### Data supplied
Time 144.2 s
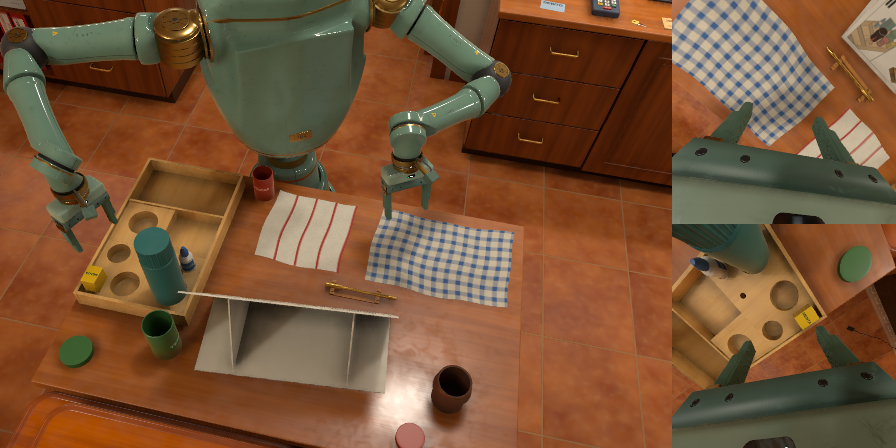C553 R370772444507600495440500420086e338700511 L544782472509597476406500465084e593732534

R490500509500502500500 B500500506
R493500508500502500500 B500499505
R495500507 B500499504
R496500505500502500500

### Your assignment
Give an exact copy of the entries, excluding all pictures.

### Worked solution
Time 144.2 s
C553 R370772444507600495440500420086e338700511 L544782472509597476406500465084e593732534

R490500509500502500500 B500500506
R493500508500502500500 B500499505
R495500507 B500499504
R496500505500502500500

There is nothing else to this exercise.